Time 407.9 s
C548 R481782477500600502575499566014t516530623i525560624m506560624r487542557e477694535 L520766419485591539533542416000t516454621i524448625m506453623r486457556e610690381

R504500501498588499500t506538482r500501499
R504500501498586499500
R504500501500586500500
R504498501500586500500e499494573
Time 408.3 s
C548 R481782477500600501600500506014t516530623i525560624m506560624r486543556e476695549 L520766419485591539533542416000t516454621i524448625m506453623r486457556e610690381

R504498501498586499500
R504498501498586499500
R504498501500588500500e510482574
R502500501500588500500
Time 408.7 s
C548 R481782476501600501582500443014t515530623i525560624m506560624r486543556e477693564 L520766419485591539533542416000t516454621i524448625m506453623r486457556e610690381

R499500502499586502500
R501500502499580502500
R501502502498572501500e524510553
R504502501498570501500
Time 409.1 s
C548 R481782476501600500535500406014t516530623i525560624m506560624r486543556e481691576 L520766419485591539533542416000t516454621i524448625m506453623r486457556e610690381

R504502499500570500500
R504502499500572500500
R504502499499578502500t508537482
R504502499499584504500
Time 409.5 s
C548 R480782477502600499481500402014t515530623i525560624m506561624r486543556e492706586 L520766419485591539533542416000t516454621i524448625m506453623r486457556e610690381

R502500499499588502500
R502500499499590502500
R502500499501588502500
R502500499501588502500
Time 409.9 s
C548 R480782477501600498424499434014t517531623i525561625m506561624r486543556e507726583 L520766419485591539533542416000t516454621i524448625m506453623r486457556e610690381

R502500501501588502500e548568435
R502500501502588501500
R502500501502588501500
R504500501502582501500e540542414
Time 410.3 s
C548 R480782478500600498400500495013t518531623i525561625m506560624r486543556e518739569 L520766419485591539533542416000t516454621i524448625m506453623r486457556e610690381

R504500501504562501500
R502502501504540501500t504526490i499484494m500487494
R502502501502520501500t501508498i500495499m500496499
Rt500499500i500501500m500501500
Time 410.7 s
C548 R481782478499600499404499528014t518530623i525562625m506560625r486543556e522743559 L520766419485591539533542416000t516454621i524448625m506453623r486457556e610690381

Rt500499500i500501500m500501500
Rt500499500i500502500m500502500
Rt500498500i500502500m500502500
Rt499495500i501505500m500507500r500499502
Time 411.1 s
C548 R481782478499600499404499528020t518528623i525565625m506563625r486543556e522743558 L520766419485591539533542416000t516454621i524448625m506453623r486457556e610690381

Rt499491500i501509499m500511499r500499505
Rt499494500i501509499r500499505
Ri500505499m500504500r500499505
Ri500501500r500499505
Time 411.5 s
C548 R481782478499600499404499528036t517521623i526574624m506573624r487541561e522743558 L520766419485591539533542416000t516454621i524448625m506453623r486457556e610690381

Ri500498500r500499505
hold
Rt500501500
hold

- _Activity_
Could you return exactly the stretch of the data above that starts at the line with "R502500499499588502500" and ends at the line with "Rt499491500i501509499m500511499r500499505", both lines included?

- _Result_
R502500499499588502500
R502500499499590502500
R502500499501588502500
R502500499501588502500
Time 409.9 s
C548 R480782477501600498424499434014t517531623i525561625m506561624r486543556e507726583 L520766419485591539533542416000t516454621i524448625m506453623r486457556e610690381

R502500501501588502500e548568435
R502500501502588501500
R502500501502588501500
R504500501502582501500e540542414
Time 410.3 s
C548 R480782478500600498400500495013t518531623i525561625m506560624r486543556e518739569 L520766419485591539533542416000t516454621i524448625m506453623r486457556e610690381

R504500501504562501500
R502502501504540501500t504526490i499484494m500487494
R502502501502520501500t501508498i500495499m500496499
Rt500499500i500501500m500501500
Time 410.7 s
C548 R481782478499600499404499528014t518530623i525562625m506560625r486543556e522743559 L520766419485591539533542416000t516454621i524448625m506453623r486457556e610690381

Rt500499500i500501500m500501500
Rt500499500i500502500m500502500
Rt500498500i500502500m500502500
Rt499495500i501505500m500507500r500499502
Time 411.1 s
C548 R481782478499600499404499528020t518528623i525565625m506563625r486543556e522743558 L520766419485591539533542416000t516454621i524448625m506453623r486457556e610690381

Rt499491500i501509499m500511499r500499505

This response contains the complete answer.